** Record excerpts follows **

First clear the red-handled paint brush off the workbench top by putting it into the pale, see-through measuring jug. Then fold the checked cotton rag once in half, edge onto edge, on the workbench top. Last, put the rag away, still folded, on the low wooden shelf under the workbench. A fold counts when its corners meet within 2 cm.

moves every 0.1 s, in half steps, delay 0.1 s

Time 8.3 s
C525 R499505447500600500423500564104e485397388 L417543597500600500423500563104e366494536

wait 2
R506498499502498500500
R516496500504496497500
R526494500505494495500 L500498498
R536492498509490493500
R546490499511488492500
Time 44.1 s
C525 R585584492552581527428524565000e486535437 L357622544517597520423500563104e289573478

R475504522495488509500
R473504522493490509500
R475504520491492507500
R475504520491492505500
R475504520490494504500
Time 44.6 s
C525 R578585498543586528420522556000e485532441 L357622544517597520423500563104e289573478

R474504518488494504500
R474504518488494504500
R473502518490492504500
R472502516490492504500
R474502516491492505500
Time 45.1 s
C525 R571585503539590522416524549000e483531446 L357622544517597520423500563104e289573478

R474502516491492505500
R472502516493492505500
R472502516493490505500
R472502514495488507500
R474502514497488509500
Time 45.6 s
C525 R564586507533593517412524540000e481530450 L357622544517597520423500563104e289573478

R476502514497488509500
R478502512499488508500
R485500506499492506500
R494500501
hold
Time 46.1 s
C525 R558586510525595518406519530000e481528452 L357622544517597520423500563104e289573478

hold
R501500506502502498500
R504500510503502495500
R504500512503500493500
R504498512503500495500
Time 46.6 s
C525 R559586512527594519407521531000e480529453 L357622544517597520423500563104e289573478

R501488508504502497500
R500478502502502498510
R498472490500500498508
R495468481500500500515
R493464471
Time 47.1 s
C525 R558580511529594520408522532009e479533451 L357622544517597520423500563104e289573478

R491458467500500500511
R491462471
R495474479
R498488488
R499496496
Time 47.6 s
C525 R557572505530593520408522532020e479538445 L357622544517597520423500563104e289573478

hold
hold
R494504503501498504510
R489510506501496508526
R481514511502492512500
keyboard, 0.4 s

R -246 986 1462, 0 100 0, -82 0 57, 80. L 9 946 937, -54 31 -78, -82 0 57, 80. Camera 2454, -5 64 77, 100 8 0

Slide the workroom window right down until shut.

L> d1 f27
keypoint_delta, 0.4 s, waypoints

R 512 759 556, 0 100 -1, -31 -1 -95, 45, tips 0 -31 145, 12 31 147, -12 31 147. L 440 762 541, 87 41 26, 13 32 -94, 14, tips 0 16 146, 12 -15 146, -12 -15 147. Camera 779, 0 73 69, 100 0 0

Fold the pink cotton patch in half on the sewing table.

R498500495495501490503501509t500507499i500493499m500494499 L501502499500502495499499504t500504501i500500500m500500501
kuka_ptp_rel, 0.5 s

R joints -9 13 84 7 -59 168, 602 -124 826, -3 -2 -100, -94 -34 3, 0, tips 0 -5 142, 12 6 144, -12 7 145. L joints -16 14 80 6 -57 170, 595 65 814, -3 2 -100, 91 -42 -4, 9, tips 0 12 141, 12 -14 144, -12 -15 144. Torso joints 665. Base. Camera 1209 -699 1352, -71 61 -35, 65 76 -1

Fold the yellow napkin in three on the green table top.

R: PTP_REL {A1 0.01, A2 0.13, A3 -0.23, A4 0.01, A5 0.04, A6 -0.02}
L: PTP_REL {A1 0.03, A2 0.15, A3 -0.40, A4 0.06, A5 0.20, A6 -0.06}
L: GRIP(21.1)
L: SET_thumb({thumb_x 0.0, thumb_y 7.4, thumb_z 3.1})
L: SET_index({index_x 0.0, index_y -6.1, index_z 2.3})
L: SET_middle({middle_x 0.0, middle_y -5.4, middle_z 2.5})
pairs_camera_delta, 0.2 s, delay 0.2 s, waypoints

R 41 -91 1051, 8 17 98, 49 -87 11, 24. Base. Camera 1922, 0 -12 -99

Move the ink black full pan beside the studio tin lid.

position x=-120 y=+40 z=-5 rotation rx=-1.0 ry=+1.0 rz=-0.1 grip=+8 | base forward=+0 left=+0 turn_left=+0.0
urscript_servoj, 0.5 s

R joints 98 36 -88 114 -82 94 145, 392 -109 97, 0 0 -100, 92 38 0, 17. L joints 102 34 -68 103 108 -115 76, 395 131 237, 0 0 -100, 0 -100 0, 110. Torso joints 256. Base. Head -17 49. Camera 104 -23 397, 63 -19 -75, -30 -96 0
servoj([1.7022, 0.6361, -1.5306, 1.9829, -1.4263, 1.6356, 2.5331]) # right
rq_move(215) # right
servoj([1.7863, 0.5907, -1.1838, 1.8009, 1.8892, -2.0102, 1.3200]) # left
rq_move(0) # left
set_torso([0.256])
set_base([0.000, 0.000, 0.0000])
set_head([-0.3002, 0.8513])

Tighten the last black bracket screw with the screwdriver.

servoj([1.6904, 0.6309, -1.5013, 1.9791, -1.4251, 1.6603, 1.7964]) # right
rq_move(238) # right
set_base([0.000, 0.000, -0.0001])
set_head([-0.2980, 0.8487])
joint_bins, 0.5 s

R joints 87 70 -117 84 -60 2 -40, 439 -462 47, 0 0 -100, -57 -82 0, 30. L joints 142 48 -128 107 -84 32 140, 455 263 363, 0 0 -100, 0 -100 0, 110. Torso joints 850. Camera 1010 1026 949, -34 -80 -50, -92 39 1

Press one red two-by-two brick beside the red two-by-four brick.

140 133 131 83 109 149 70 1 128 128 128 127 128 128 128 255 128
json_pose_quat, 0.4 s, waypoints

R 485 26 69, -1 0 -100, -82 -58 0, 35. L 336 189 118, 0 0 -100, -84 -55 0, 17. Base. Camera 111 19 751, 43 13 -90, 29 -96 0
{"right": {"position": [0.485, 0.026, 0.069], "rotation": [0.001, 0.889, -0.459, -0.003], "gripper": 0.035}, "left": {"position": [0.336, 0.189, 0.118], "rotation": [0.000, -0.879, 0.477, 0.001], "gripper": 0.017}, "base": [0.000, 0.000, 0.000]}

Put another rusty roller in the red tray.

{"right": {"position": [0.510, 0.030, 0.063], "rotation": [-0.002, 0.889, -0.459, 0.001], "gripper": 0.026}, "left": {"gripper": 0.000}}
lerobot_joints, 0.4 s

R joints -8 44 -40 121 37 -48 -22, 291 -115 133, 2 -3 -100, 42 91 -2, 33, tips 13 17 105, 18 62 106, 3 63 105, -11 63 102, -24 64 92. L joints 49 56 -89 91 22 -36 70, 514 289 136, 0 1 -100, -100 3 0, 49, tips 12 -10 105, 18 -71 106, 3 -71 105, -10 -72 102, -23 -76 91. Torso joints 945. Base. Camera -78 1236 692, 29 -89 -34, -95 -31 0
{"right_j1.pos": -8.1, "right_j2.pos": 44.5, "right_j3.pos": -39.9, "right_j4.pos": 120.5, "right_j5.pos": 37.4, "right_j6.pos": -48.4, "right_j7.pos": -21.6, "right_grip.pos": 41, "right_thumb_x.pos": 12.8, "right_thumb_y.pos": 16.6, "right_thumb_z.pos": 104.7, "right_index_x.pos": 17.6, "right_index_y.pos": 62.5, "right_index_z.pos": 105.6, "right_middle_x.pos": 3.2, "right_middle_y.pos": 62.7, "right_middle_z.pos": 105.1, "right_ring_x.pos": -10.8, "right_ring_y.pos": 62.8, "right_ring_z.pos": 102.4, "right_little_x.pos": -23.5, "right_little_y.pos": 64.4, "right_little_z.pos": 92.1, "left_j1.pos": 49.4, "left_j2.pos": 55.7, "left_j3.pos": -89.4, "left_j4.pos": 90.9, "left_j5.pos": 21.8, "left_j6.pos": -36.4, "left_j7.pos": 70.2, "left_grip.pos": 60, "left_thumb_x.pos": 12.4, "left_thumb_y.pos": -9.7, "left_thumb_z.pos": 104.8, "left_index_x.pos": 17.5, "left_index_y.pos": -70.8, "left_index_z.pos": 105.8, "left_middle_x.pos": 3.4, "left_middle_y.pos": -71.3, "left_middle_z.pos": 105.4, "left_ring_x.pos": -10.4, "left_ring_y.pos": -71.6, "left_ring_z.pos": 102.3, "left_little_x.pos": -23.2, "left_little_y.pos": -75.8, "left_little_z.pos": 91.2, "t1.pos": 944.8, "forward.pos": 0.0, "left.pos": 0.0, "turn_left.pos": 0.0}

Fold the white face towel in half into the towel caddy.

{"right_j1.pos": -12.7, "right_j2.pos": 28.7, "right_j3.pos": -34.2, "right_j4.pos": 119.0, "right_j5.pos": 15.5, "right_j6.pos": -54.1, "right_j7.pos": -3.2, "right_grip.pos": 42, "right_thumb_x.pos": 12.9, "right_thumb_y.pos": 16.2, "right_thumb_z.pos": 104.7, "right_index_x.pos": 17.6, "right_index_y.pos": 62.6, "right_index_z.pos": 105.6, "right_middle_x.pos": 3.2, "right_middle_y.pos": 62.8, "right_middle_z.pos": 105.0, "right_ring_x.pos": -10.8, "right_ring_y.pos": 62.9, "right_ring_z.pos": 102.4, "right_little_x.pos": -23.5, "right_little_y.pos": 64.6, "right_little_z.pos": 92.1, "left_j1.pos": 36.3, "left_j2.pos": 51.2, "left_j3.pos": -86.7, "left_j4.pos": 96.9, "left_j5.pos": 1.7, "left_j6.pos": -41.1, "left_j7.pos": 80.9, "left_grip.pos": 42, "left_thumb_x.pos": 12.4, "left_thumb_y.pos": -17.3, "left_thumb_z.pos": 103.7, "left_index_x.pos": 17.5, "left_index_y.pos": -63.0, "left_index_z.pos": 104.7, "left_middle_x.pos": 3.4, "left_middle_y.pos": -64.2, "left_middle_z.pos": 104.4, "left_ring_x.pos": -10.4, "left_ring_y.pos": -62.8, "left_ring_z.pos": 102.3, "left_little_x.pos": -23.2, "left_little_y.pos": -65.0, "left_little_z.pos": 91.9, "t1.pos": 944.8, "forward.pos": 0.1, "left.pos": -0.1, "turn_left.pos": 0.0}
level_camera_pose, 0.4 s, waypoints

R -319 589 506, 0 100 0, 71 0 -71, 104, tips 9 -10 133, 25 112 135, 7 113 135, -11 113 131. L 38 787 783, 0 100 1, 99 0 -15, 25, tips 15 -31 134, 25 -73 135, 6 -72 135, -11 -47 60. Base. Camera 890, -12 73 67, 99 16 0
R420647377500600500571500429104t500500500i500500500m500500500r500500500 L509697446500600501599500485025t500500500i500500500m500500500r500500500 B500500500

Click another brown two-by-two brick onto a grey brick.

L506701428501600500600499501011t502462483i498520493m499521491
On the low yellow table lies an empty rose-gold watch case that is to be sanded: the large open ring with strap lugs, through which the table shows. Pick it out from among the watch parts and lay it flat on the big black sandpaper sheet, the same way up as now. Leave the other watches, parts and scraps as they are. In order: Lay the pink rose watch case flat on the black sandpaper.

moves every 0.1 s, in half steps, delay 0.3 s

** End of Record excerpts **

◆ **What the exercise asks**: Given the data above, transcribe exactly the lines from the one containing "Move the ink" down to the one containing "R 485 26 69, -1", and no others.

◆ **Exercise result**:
Move the ink black full pan beside the studio tin lid.

position x=-120 y=+40 z=-5 rotation rx=-1.0 ry=+1.0 rz=-0.1 grip=+8 | base forward=+0 left=+0 turn_left=+0.0
urscript_servoj, 0.5 s

R joints 98 36 -88 114 -82 94 145, 392 -109 97, 0 0 -100, 92 38 0, 17. L joints 102 34 -68 103 108 -115 76, 395 131 237, 0 0 -100, 0 -100 0, 110. Torso joints 256. Base. Head -17 49. Camera 104 -23 397, 63 -19 -75, -30 -96 0
servoj([1.7022, 0.6361, -1.5306, 1.9829, -1.4263, 1.6356, 2.5331]) # right
rq_move(215) # right
servoj([1.7863, 0.5907, -1.1838, 1.8009, 1.8892, -2.0102, 1.3200]) # left
rq_move(0) # left
set_torso([0.256])
set_base([0.000, 0.000, 0.0000])
set_head([-0.3002, 0.8513])

Tighten the last black bracket screw with the screwdriver.

servoj([1.6904, 0.6309, -1.5013, 1.9791, -1.4251, 1.6603, 1.7964]) # right
rq_move(238) # right
set_base([0.000, 0.000, -0.0001])
set_head([-0.2980, 0.8487])
joint_bins, 0.5 s

R joints 87 70 -117 84 -60 2 -40, 439 -462 47, 0 0 -100, -57 -82 0, 30. L joints 142 48 -128 107 -84 32 140, 455 263 363, 0 0 -100, 0 -100 0, 110. Torso joints 850. Camera 1010 1026 949, -34 -80 -50, -92 39 1

Press one red two-by-two brick beside the red two-by-four brick.

140 133 131 83 109 149 70 1 128 128 128 127 128 128 128 255 128
json_pose_quat, 0.4 s, waypoints

R 485 26 69, -1 0 -100, -82 -58 0, 35. L 336 189 118, 0 0 -100, -84 -55 0, 17. Base. Camera 111 19 751, 43 13 -90, 29 -96 0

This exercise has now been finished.